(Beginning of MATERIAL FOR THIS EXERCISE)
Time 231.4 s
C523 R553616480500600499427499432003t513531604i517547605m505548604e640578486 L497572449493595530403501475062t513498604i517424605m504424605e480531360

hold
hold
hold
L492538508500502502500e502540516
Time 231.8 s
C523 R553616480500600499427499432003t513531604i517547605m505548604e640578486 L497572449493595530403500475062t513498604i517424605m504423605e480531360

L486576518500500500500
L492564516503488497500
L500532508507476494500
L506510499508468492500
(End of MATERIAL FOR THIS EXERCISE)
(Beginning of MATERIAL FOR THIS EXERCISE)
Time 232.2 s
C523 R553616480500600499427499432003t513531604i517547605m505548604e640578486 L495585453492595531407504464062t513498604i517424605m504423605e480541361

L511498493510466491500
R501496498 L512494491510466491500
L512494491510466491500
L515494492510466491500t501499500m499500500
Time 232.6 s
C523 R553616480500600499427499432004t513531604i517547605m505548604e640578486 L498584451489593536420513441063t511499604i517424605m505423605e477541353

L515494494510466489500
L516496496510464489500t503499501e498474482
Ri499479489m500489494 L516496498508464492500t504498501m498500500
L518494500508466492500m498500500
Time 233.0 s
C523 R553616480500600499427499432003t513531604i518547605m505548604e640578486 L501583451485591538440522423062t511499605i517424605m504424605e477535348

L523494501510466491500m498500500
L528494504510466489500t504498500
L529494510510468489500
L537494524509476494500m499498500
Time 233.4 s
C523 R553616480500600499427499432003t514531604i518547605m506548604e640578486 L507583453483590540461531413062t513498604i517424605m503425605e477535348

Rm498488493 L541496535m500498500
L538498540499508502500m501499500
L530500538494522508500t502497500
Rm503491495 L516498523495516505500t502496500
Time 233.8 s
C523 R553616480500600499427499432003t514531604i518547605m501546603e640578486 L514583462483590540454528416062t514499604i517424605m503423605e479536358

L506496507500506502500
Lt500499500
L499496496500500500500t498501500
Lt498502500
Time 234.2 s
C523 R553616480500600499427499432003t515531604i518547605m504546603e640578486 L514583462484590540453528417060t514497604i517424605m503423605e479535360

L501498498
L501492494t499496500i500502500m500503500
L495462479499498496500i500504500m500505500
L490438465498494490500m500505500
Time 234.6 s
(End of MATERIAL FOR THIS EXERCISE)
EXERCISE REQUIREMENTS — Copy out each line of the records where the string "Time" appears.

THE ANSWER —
Time 231.4 s
Time 231.8 s
Time 232.2 s
Time 232.6 s
Time 233.0 s
Time 233.4 s
Time 233.8 s
Time 234.2 s
Time 234.6 s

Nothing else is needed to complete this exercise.